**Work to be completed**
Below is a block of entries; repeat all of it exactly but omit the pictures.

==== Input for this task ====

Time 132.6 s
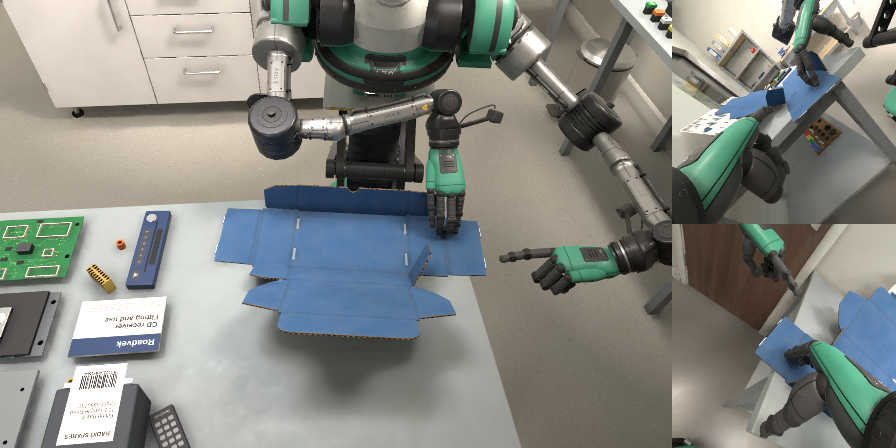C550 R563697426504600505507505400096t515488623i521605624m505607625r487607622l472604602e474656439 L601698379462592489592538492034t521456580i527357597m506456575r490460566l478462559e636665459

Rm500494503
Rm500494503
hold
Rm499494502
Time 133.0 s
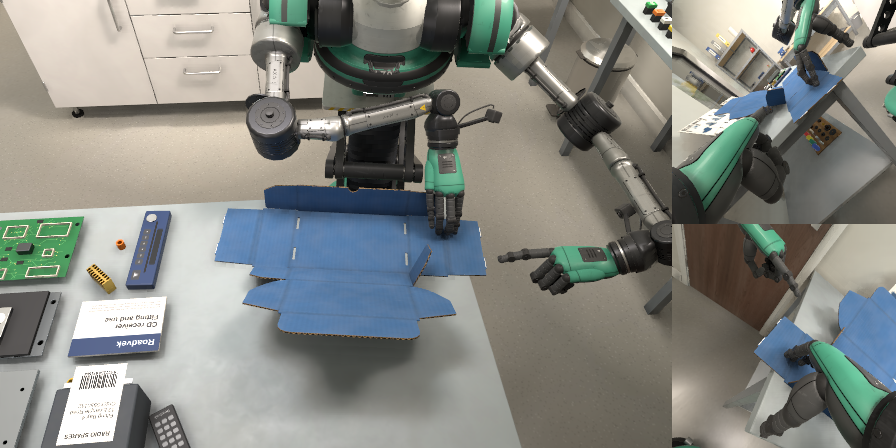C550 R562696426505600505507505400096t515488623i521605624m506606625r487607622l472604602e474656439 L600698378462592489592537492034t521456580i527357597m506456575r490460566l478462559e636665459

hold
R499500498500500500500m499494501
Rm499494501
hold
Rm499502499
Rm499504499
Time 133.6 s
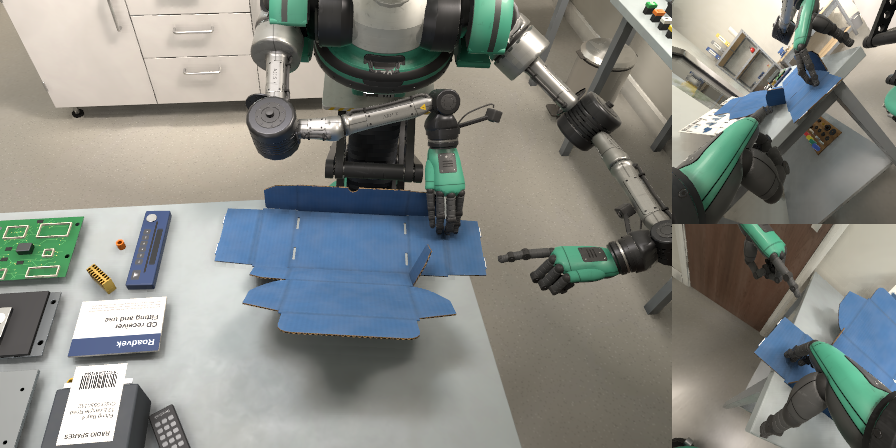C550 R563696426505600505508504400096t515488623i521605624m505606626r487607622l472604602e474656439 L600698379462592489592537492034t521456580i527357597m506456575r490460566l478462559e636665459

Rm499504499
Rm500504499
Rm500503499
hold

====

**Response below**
Time 132.6 s
C550 R563697426504600505507505400096t515488623i521605624m505607625r487607622l472604602e474656439 L601698379462592489592538492034t521456580i527357597m506456575r490460566l478462559e636665459

Rm500494503
Rm500494503
hold
Rm499494502
Time 133.0 s
C550 R562696426505600505507505400096t515488623i521605624m506606625r487607622l472604602e474656439 L600698378462592489592537492034t521456580i527357597m506456575r490460566l478462559e636665459

hold
R499500498500500500500m499494501
Rm499494501
hold
Rm499502499
Rm499504499
Time 133.6 s
C550 R563696426505600505508504400096t515488623i521605624m505606626r487607622l472604602e474656439 L600698379462592489592537492034t521456580i527357597m506456575r490460566l478462559e636665459

Rm499504499
Rm500504499
Rm500503499
hold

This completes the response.